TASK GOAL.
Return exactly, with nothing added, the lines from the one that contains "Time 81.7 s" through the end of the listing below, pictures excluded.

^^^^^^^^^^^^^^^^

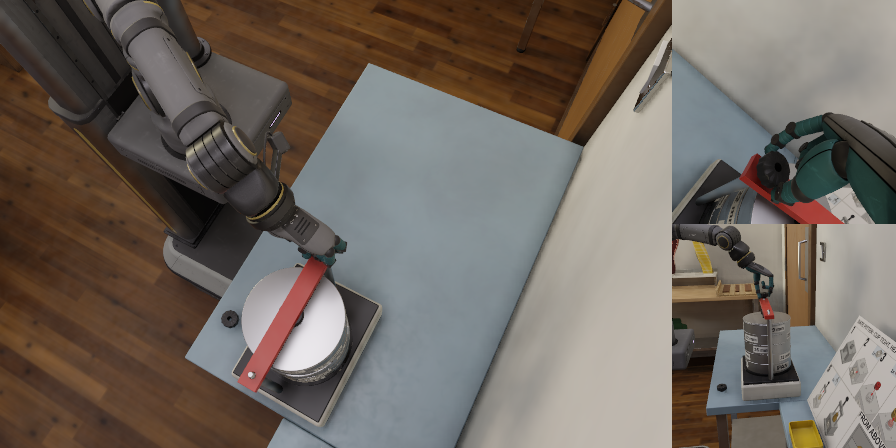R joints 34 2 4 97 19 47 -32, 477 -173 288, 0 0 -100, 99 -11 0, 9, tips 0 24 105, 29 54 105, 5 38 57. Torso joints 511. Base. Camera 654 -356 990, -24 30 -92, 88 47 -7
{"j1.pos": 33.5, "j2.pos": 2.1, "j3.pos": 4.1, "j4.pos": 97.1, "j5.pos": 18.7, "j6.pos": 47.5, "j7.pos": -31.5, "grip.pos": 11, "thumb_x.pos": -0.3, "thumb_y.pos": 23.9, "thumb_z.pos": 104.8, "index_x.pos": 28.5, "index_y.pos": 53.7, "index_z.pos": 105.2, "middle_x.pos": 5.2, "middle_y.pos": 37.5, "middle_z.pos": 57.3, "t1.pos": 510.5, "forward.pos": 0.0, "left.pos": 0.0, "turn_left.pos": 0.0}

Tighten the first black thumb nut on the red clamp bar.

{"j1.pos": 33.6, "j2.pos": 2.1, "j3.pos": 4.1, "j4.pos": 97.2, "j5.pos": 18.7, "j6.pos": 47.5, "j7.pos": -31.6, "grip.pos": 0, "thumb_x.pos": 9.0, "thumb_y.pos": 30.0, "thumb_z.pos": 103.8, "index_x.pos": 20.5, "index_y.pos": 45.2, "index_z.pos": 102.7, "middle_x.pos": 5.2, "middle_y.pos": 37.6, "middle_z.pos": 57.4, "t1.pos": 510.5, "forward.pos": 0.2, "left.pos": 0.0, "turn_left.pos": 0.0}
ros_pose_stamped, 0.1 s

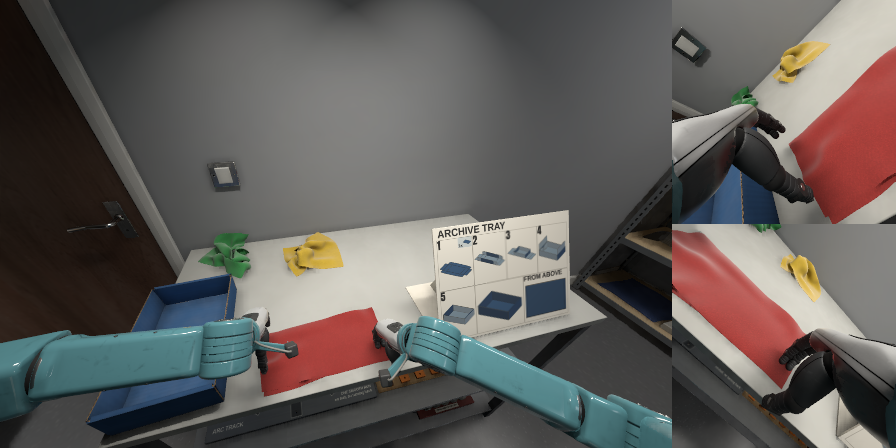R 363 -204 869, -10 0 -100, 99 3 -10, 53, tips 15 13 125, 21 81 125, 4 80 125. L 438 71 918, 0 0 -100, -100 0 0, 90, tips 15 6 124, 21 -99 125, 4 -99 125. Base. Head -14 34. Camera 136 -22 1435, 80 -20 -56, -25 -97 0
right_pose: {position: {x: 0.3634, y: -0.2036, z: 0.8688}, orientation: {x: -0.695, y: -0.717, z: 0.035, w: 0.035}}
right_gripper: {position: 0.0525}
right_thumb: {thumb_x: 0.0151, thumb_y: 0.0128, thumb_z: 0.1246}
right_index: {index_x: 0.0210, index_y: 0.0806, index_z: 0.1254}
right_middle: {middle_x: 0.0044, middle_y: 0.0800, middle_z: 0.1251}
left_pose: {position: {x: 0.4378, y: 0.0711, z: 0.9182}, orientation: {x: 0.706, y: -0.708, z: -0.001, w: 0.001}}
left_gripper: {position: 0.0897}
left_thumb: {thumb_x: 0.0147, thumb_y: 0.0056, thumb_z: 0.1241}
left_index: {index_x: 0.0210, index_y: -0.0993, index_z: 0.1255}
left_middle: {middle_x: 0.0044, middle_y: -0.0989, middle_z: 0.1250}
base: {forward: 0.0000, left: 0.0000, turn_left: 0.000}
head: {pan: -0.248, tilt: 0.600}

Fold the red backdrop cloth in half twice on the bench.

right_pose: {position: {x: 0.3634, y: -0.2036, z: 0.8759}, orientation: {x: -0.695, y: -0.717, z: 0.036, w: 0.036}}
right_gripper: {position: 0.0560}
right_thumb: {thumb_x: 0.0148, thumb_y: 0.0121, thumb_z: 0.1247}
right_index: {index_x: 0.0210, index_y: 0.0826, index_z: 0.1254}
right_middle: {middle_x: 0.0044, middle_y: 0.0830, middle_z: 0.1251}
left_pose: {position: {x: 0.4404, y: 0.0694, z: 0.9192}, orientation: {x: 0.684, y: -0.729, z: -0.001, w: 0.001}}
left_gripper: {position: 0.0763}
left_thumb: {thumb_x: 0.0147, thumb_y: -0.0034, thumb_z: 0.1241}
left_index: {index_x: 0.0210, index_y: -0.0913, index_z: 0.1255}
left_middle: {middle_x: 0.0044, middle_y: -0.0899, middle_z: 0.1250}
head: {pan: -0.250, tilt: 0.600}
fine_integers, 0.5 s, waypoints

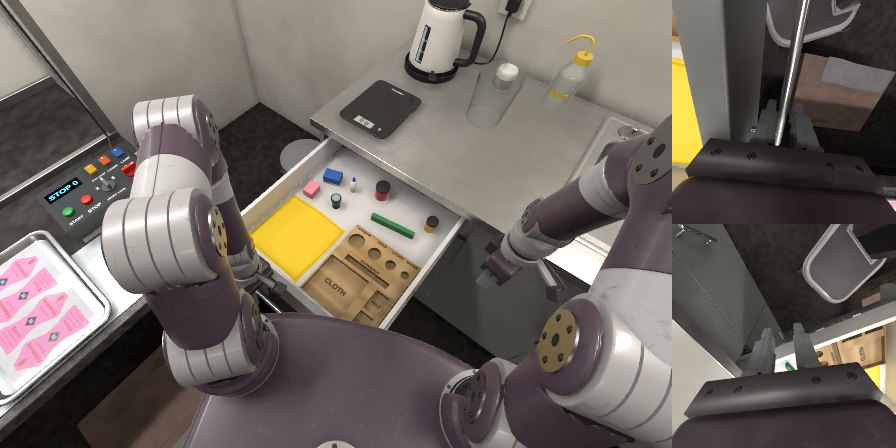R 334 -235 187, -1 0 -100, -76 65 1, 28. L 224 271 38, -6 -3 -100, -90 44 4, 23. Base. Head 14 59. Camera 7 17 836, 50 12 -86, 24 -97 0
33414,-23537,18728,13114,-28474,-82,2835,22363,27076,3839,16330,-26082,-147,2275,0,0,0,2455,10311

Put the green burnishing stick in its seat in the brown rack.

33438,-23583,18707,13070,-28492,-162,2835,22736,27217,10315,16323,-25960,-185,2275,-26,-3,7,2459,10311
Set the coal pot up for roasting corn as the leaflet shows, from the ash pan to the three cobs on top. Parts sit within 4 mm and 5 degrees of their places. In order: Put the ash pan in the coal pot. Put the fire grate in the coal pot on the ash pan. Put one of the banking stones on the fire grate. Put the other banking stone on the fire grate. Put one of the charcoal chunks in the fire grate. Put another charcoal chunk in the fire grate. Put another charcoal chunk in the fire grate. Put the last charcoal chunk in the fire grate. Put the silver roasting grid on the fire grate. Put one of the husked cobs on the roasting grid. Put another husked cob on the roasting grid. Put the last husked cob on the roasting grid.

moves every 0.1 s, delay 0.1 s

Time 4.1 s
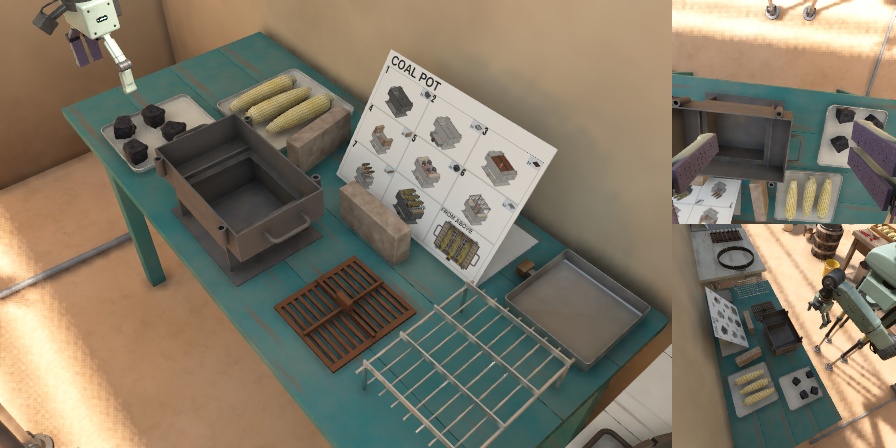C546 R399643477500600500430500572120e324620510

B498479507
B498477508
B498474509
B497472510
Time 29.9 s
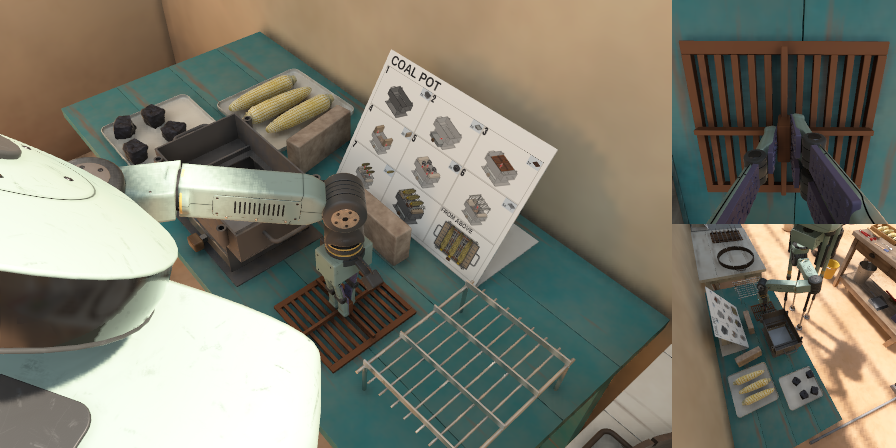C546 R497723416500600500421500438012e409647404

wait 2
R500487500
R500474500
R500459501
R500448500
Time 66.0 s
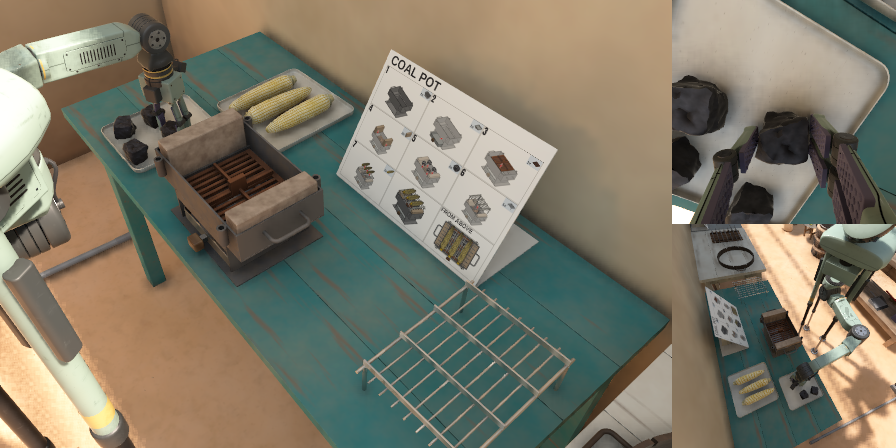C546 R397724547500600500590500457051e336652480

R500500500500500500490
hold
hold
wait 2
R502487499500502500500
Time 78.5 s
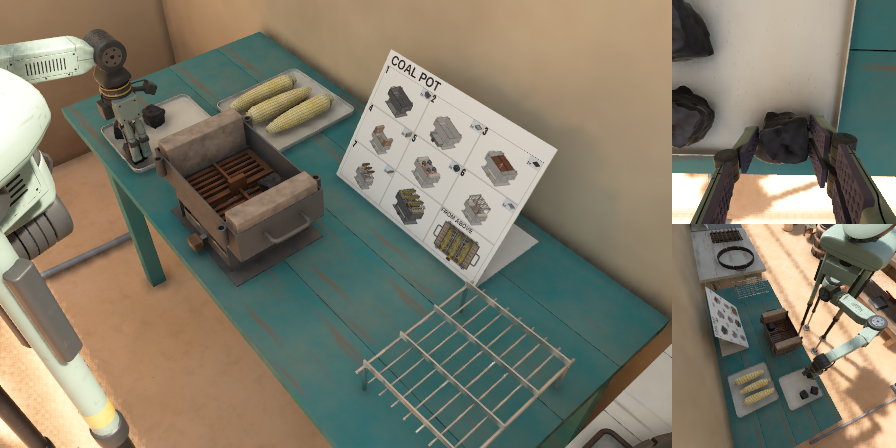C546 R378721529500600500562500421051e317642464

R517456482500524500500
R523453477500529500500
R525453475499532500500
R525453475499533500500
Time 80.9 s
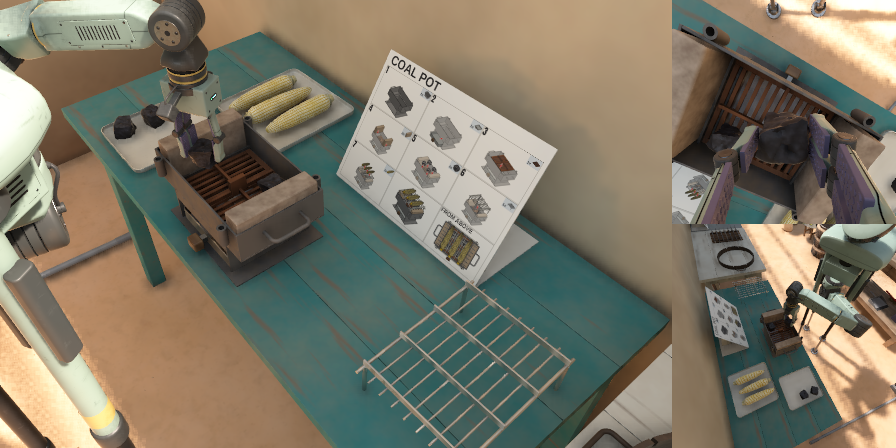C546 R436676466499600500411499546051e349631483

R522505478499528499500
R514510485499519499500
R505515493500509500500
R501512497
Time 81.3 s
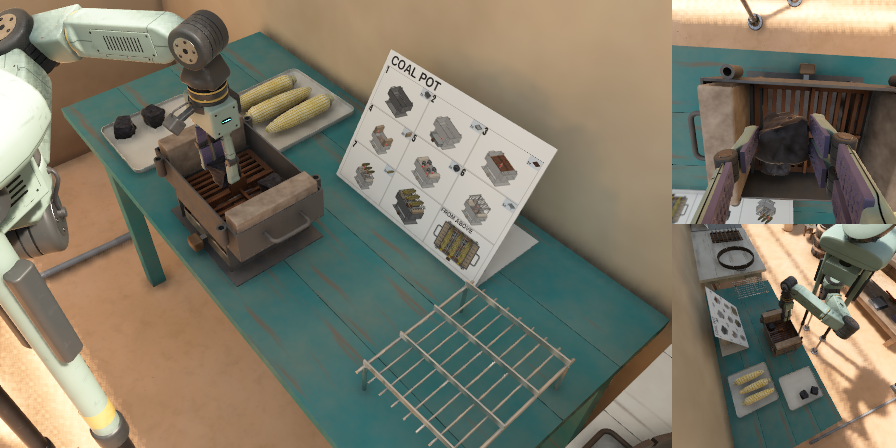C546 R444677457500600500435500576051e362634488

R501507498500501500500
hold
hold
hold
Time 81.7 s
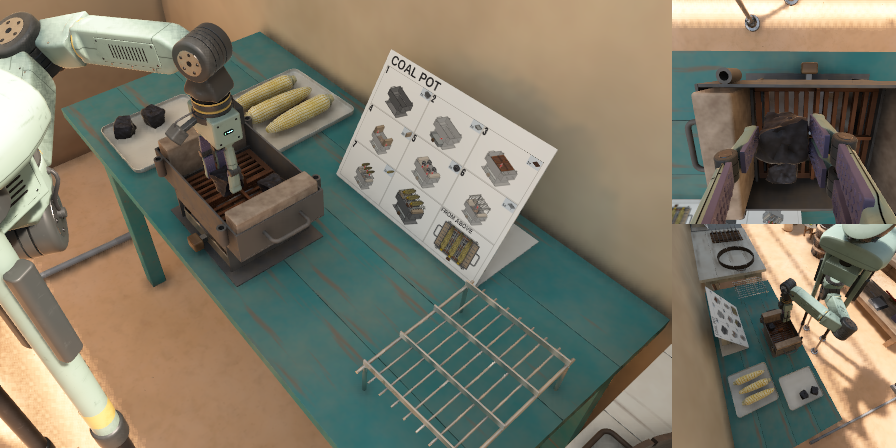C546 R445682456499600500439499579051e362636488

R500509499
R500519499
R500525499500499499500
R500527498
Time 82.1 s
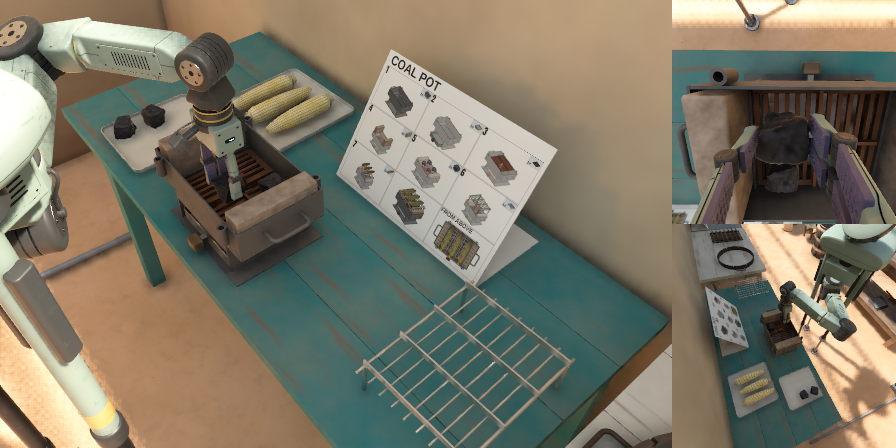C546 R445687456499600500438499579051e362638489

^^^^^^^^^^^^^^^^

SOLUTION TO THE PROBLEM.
Time 81.7 s
C546 R445682456499600500439499579051e362636488

R500509499
R500519499
R500525499500499499500
R500527498
Time 82.1 s
C546 R445687456499600500438499579051e362638489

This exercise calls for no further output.